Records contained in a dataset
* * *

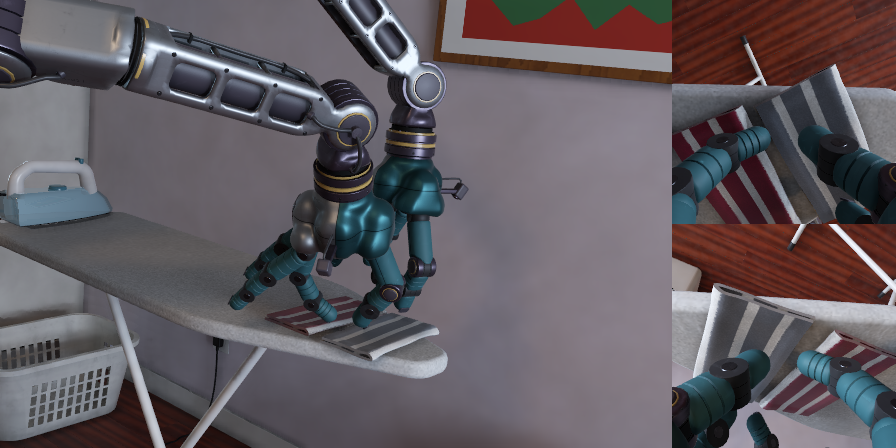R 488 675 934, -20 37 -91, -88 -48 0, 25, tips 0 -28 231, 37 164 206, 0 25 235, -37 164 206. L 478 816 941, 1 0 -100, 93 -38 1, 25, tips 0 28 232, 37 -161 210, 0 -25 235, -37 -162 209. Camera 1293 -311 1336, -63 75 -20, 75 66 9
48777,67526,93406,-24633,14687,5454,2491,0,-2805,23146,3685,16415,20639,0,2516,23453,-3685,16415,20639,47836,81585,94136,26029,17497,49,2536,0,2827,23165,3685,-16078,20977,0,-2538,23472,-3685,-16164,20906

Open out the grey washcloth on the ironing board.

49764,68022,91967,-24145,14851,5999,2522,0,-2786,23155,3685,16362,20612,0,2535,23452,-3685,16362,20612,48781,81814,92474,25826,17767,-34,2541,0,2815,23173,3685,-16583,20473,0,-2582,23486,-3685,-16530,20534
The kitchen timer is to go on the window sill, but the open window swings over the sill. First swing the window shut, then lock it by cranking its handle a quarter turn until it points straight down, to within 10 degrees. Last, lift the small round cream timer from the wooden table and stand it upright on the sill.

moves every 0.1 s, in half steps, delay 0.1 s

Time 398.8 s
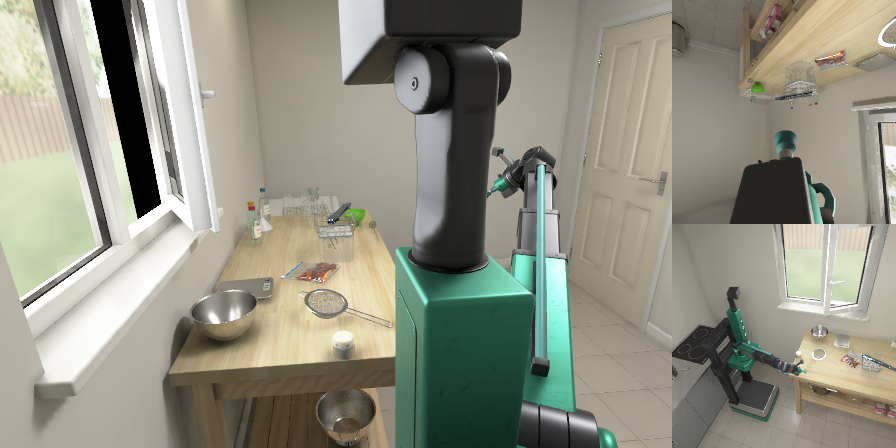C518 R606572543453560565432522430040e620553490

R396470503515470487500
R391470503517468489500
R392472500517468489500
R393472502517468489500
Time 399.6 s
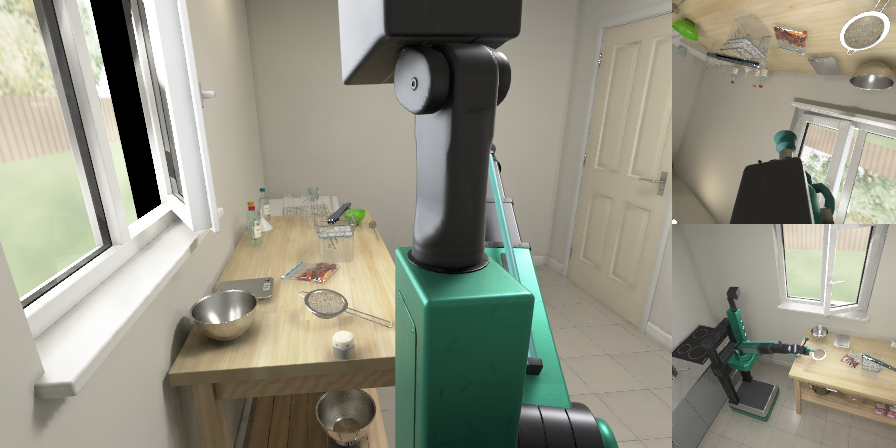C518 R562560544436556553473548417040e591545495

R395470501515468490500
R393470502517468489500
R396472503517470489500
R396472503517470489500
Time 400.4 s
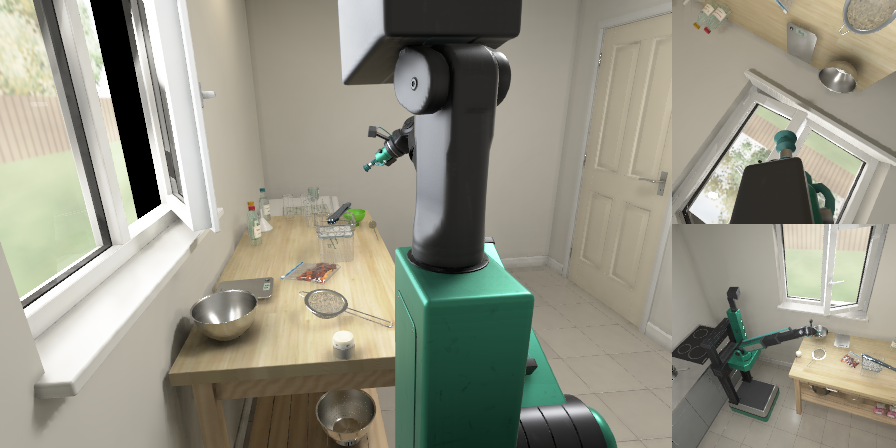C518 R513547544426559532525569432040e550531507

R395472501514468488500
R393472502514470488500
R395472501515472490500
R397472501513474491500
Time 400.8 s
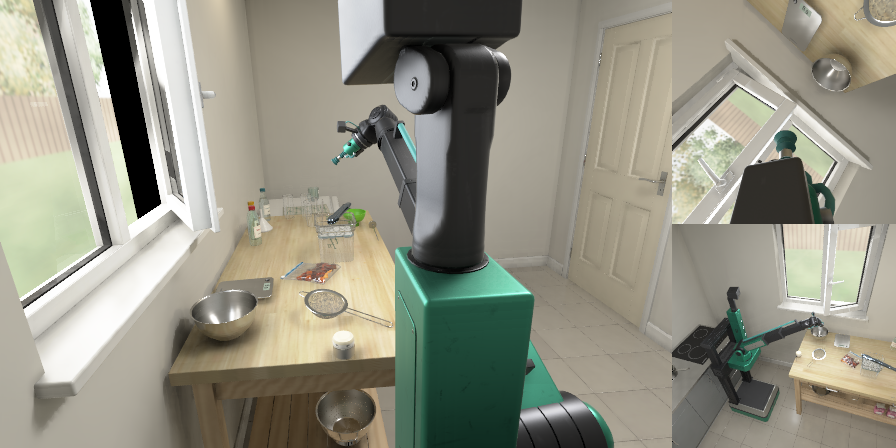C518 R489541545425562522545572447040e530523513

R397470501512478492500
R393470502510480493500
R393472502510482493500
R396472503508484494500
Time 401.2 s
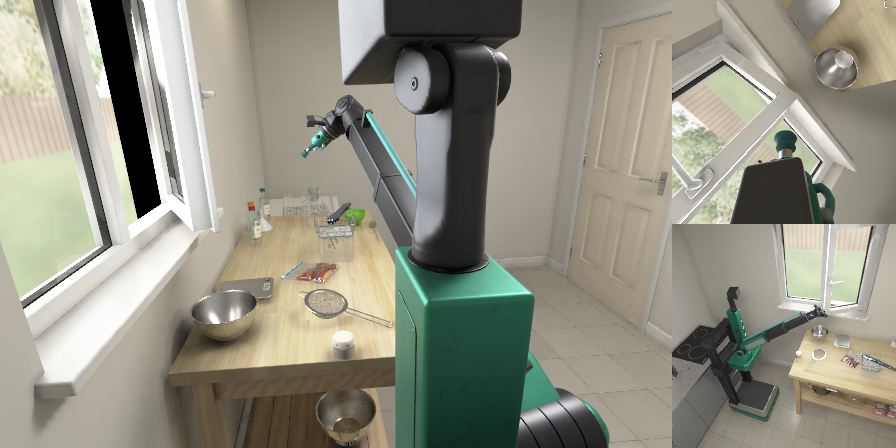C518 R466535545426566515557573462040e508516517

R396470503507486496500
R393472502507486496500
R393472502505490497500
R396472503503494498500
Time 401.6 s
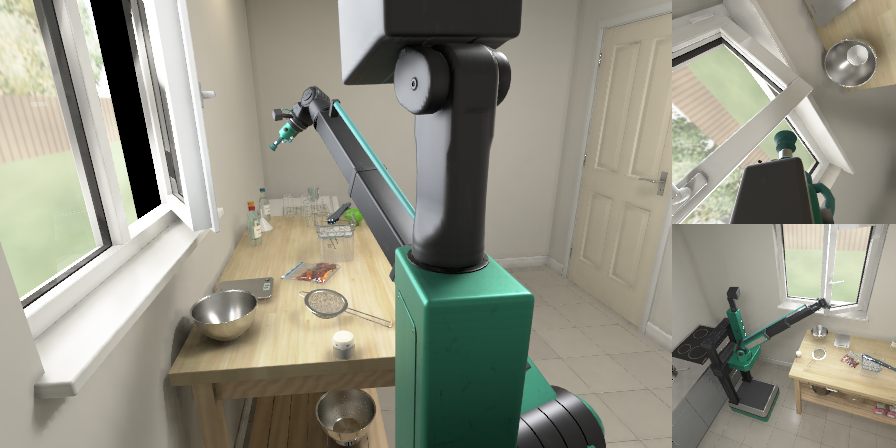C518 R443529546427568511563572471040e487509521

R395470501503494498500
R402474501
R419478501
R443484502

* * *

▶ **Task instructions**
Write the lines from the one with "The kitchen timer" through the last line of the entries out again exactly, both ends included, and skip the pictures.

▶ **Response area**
The kitchen timer is to go on the window sill, but the open window swings over the sill. First swing the window shut, then lock it by cranking its handle a quarter turn until it points straight down, to within 10 degrees. Last, lift the small round cream timer from the wooden table and stand it upright on the sill.

moves every 0.1 s, in half steps, delay 0.1 s

Time 398.8 s
C518 R606572543453560565432522430040e620553490

R396470503515470487500
R391470503517468489500
R392472500517468489500
R393472502517468489500
Time 399.6 s
C518 R562560544436556553473548417040e591545495

R395470501515468490500
R393470502517468489500
R396472503517470489500
R396472503517470489500
Time 400.4 s
C518 R513547544426559532525569432040e550531507

R395472501514468488500
R393472502514470488500
R395472501515472490500
R397472501513474491500
Time 400.8 s
C518 R489541545425562522545572447040e530523513

R397470501512478492500
R393470502510480493500
R393472502510482493500
R396472503508484494500
Time 401.2 s
C518 R466535545426566515557573462040e508516517

R396470503507486496500
R393472502507486496500
R393472502505490497500
R396472503503494498500
Time 401.6 s
C518 R443529546427568511563572471040e487509521

R395470501503494498500
R402474501
R419478501
R443484502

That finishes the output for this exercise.